Confieso que no me porté como una excelente enfermera, y José y el amo tampoco lo hicieron mejor que yo; pero, pese a ello y a sus propios caprichos, la enferma logró vencer la gravedad de su estado. Entretanto, la señora Linton nos hizo varias visitas, procuró ordenar las cosas de la casa; estaba siempre dándonos órdenes y reprendiéndonos, y, por fin, cuando Catalina estuvo mejor, se la llevó a convalecer a la granja, lo que por cierto le agradecimos mucho.
Pero la pobre señora tuvo motivo para arrepentirse de su gentileza, porque ella y su marido contrajeron la fiebre y fallecieron con un intervalo de pocos días.
La joven volvió a casa más violenta y más intratable que nunca. No habíamos vuelto a saber nada de Heathcliff. Un día en que ella me había hecho perder la paciencia, cometí la ligereza de achacarle la culpa de la desaparición del muchacho, lo que en realidad era la verdad pura, como a ella le constaba, y mi acusación hizo que rompiera conmigo todo trato, excepto el inevitable para las cosas de la casa. Ello duró varios meses. José cayó también en desgracia. No sabía callarse sus pensamientos y se obstinaba en seguir sermoneándola como si aún fuera una chiquilla, cuando en realidad era una mujer hecha y derecha, y, además, nuestra ama. Para colmo, el médico había recomendado que no se la contrariase, y ella consideraba que cometíamos un crimen cuando la contradecíamos en algo. No trataba tampoco a su hermano ni a los amigos de su hermano. Hindley, a quien Kennett había hablado sinceramente, procuraba dominar sus arrebatos y no excitar el mal carácter de Catalina. Incluso se portaba con demasiada indulgencia, aunque más que por afecto lo hacía porque deseaba que ella honrase a la familia casándose con Linton. Le importaba muy poco que Catalina nos tratara a nosotros como esclavos, siempre que no le importunase a él.
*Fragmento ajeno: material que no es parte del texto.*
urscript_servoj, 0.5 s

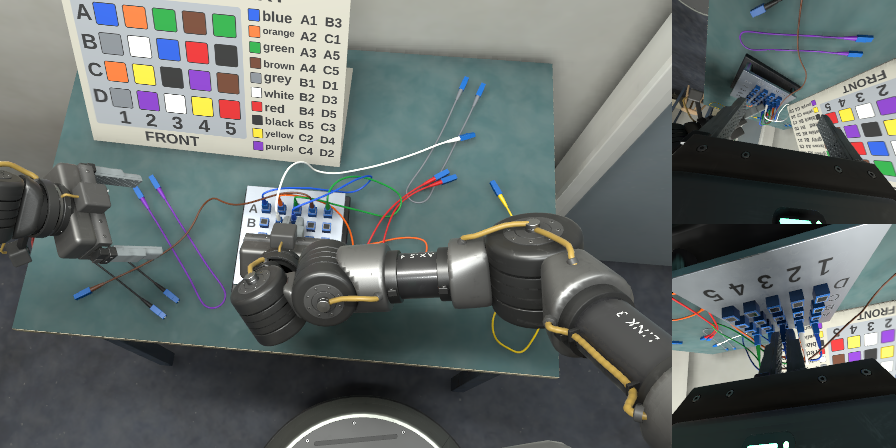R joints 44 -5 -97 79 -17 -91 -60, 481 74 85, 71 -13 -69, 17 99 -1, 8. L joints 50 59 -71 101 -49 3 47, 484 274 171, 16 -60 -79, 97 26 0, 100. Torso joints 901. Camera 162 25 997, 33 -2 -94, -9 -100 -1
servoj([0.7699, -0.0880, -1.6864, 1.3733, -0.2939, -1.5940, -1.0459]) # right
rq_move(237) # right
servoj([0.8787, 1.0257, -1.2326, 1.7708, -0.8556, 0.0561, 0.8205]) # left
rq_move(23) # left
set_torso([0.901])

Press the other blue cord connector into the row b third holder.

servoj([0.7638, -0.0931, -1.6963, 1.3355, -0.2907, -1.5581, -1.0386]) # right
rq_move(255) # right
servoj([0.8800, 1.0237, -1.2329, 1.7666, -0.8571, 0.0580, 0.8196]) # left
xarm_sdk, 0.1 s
Eduardo Linton se sintió tan entontecido como tantos otros lo han estado antes que él y lo seguirán estando en lo sucesivo, el día en que llevó al altar a Catalina, tres años después de la muerte de sus padres.
Contra mi gusto, me obligaron a abandonar Cumbres Borrascosas para acompañar a la joven señora. El pequeño Hareton tenía entonces cinco años y yo había empezado a enseñarle a leer. La despedida fue muy triste. Pero las lágrimas de Catalina pesaban más que las nuestras. Al principio no quise marcharme con ella, y viendo que sus ruegos no me conmovían fue a quejarse a su novio y a su hermano. El primero me ofreció un magnífico sueldo y el segundo me ordenó que me largase, ya que no necesitaba mujeres en la casa, según dijo. De Hareton se haría cargo el cura. Así que no tuve más remedio que obedecer. Dije al amo que lo que se proponía era alejar de su lado todas las personas decentes para precipitarse más pronto en su propia ruina; besé a Hareton y me fui. Desde entonces, el niño ha sido para mí un extraño. Aunque parezca mentira, creo que ha olvidado por completo a Elena Dean, y que no se acuerda de aquellos tiempos en que él lo era todo en el mundo para ella y ella todo en el mundo para él.
Al llegar a esta altura de su relato mi ama de llaves miró el reloj y se asombró de ver que las manillas marcaban la una y media. Se negó a seguir sentada ni un segundo más, y, en verdad, yo me sentía también bastante propicio a que su relato se aplazase. Ahora que se ha ido, voy a decidirme a acostarme, a pesar del entorpecimiento que invade mis músculos y mi cabeza.